Personal information
- Born: March 21, 1984 (age 41) Atlanta, United States
- Height: 5 ft 11 in (180 cm)
- Playing position: Left/centre back

Club information
- Current club: SG Langenfeld

Youth career
- Team
- Georgia HC

Senior clubs
- Years: Team
- 2009–2010: DJK Waldbüttelbrunn
- 2010–: HSC Bad Neustadt

National team
- Years: Team / Apps / (Gls)
- 2003–: United States / 81 / (709)

Medal record
Men's Handball
Representing the United States
Pan American Games
| Bronze medal – third place | 2003 Santo Domingo | Team |
Nor.Ca. Championship
| Gold medal – first place | 2022 Mexico |  |

= Gary Hines (handballer) =

American handball player (born 1984)

Gary Hines (born March 21, 1984) is an American handball player who plays professionally in Germany.

==Career==
Hines began to play handball at 14 years old, in Atlanta because he was too short for basketball. Between 2009 and 2010 he played for DJK Waldbüttelbrunn in the Bayernliga. In 2010 he moved to HSC Bad Neustadt and has played in the 3. Liga since.

==National team==
He scored 12 goals in his first international game for Team USA. The next day there was an article "The Hangtime Hines Show" which resulted in his nickname "Hangtime Hines".

== Private life ==
Hines' mother had drug and alcohol problems and never told his father that he has a son.

Between the age of 7 and 14 he grew up in foster care.

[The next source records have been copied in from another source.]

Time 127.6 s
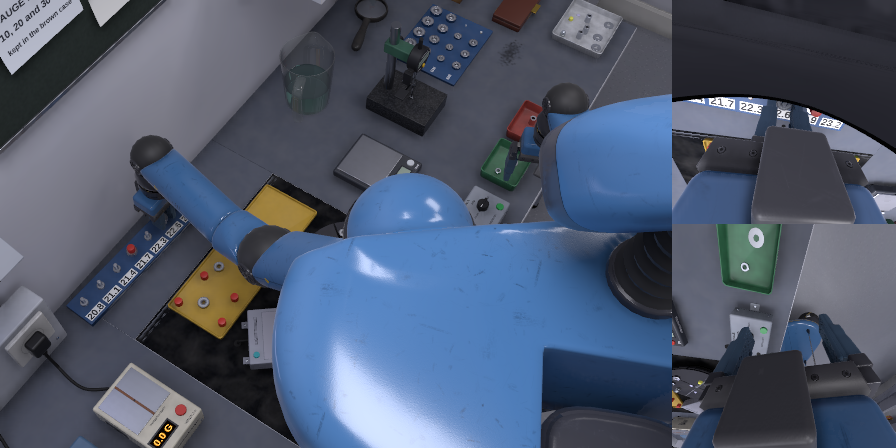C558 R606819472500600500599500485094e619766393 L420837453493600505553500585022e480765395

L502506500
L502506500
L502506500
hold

At 14 Hines began to live with one family, who he references as the reason for his success.

==Ninja Warrior==
Hines competed at the Ninja Warrior Germany each year from 2016 to 2021. In 2016 and 2017 he reached the final. In 2018, 2019, 2020 and 2021 he reached the semifinal. In 2022 he competed in American Ninja Warrior.